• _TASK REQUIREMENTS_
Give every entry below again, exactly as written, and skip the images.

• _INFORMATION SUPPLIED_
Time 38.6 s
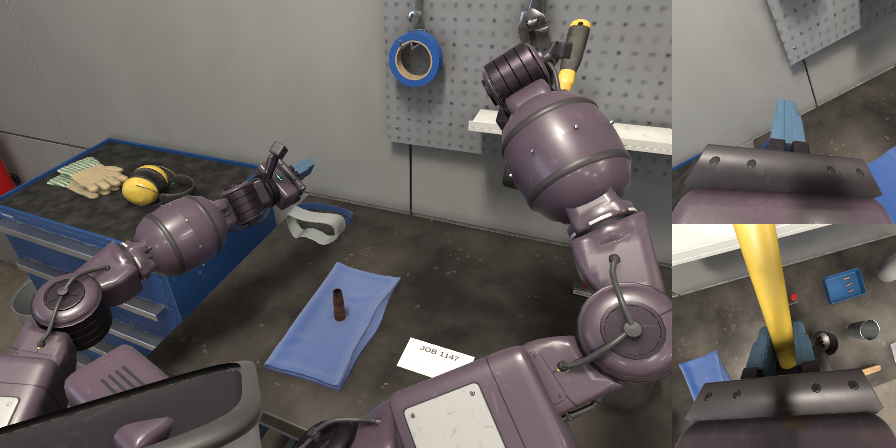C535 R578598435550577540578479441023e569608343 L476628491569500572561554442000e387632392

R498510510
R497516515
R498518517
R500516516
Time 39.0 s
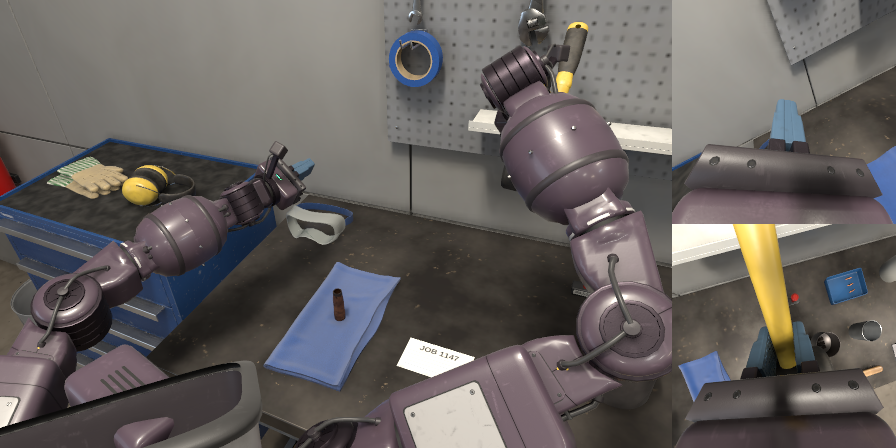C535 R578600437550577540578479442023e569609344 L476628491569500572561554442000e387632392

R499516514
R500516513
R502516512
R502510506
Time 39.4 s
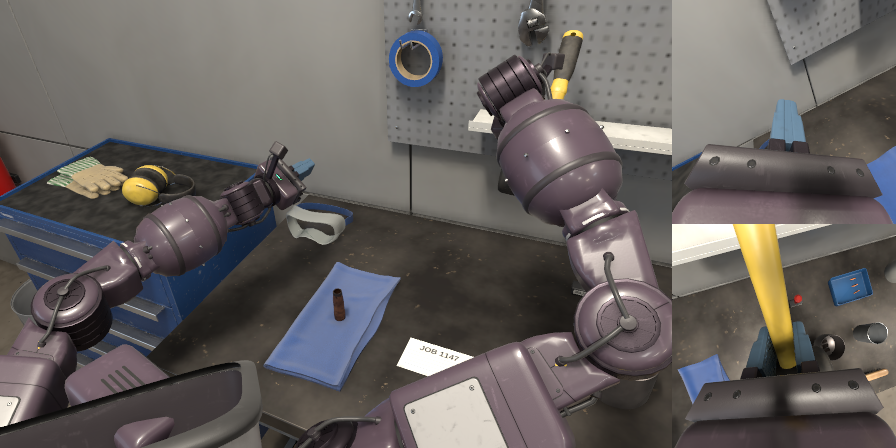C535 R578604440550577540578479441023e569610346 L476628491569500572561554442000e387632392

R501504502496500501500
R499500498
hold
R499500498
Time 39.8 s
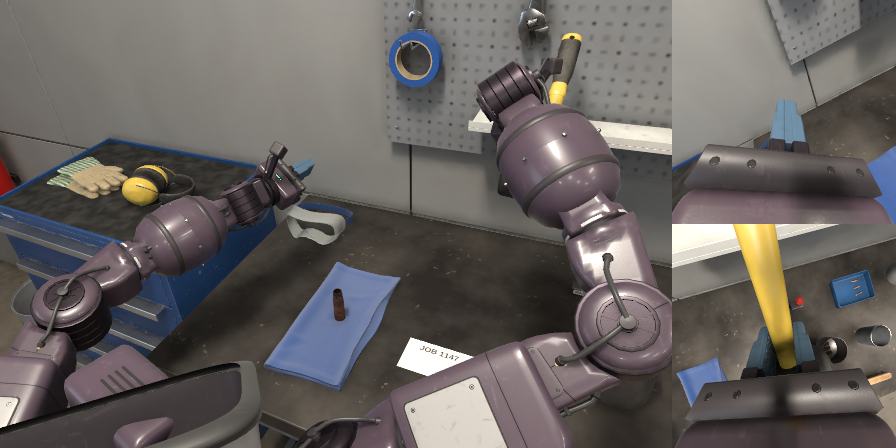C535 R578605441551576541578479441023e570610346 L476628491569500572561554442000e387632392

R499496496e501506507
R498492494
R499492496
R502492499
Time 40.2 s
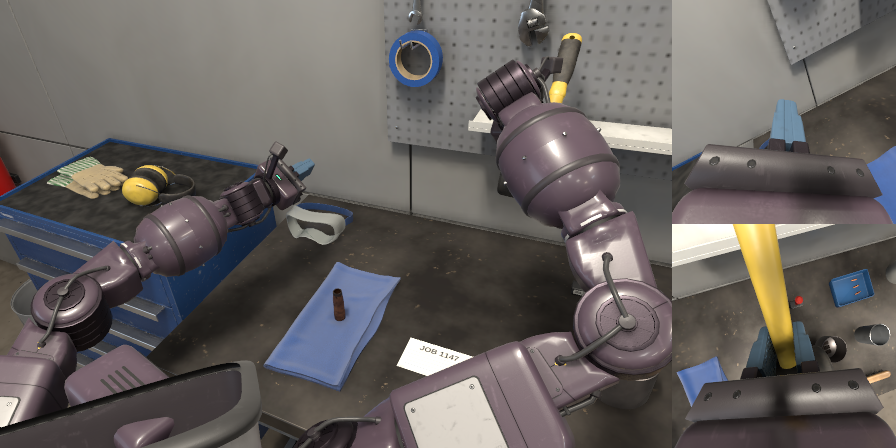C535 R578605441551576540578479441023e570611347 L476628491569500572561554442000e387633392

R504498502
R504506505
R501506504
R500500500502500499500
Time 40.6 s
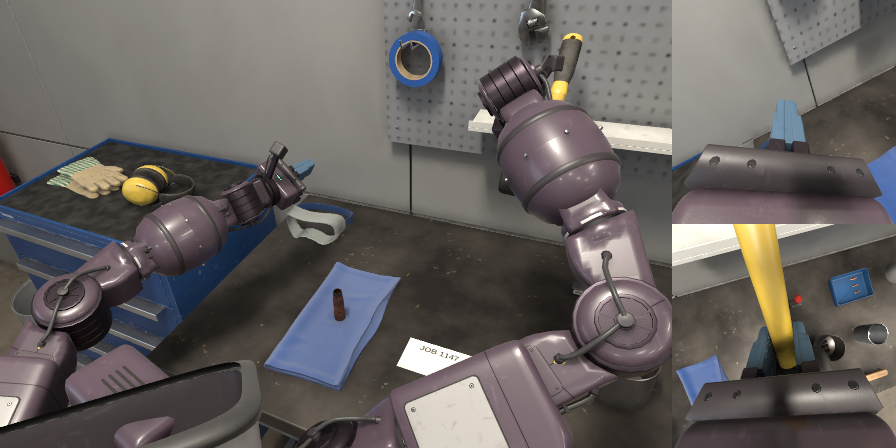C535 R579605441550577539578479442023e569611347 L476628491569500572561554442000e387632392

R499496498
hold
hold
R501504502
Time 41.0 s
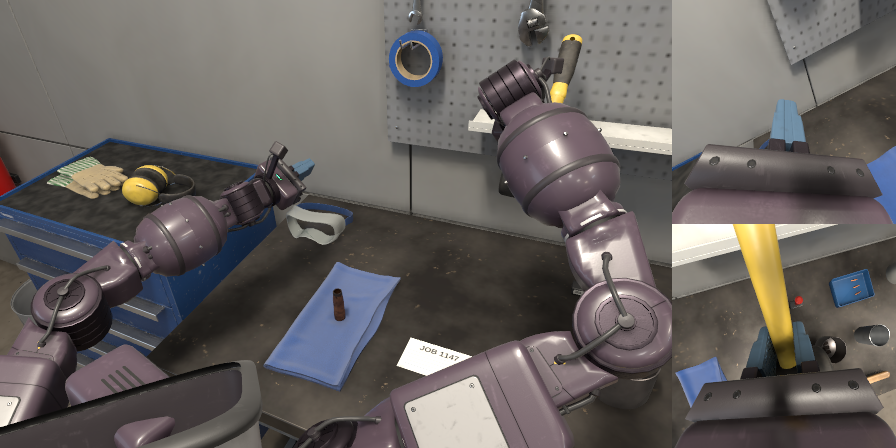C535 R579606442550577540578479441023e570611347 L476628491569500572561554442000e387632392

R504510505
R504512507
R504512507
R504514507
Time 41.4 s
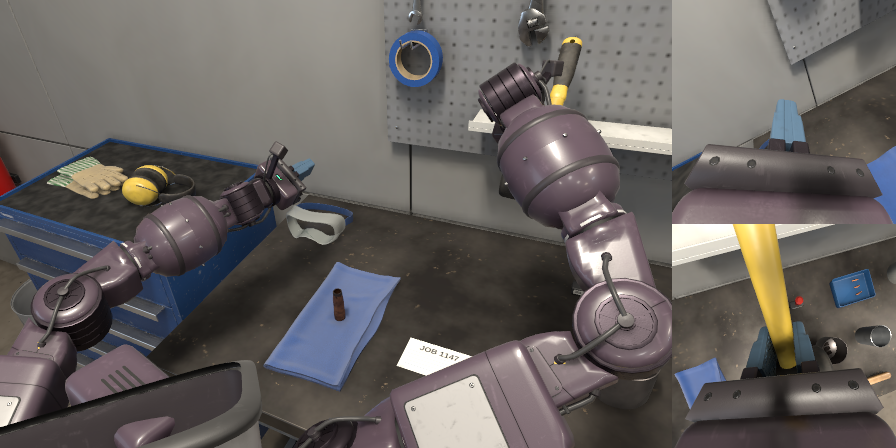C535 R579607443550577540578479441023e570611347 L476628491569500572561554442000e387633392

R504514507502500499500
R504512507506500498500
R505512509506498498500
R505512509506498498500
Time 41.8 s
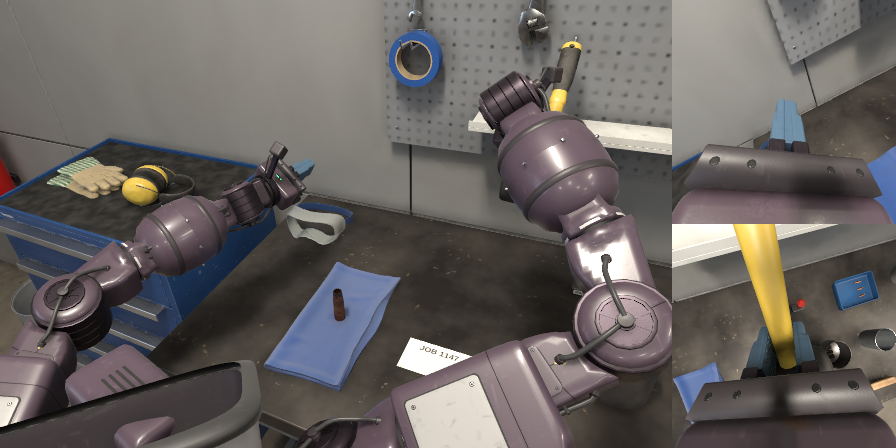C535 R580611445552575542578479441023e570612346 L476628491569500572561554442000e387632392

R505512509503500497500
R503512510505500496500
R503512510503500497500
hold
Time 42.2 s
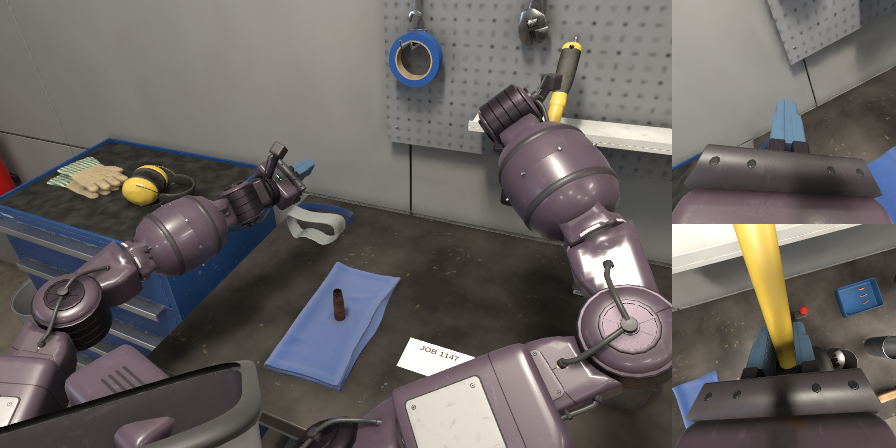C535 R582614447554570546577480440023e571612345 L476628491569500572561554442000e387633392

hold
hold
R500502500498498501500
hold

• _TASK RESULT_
Time 38.6 s
C535 R578598435550577540578479441023e569608343 L476628491569500572561554442000e387632392

R498510510
R497516515
R498518517
R500516516
Time 39.0 s
C535 R578600437550577540578479442023e569609344 L476628491569500572561554442000e387632392

R499516514
R500516513
R502516512
R502510506
Time 39.4 s
C535 R578604440550577540578479441023e569610346 L476628491569500572561554442000e387632392

R501504502496500501500
R499500498
hold
R499500498
Time 39.8 s
C535 R578605441551576541578479441023e570610346 L476628491569500572561554442000e387632392

R499496496e501506507
R498492494
R499492496
R502492499
Time 40.2 s
C535 R578605441551576540578479441023e570611347 L476628491569500572561554442000e387633392

R504498502
R504506505
R501506504
R500500500502500499500
Time 40.6 s
C535 R579605441550577539578479442023e569611347 L476628491569500572561554442000e387632392

R499496498
hold
hold
R501504502
Time 41.0 s
C535 R579606442550577540578479441023e570611347 L476628491569500572561554442000e387632392

R504510505
R504512507
R504512507
R504514507
Time 41.4 s
C535 R579607443550577540578479441023e570611347 L476628491569500572561554442000e387633392

R504514507502500499500
R504512507506500498500
R505512509506498498500
R505512509506498498500
Time 41.8 s
C535 R580611445552575542578479441023e570612346 L476628491569500572561554442000e387632392

R505512509503500497500
R503512510505500496500
R503512510503500497500
hold
Time 42.2 s
C535 R582614447554570546577480440023e571612345 L476628491569500572561554442000e387633392

hold
hold
R500502500498498501500
hold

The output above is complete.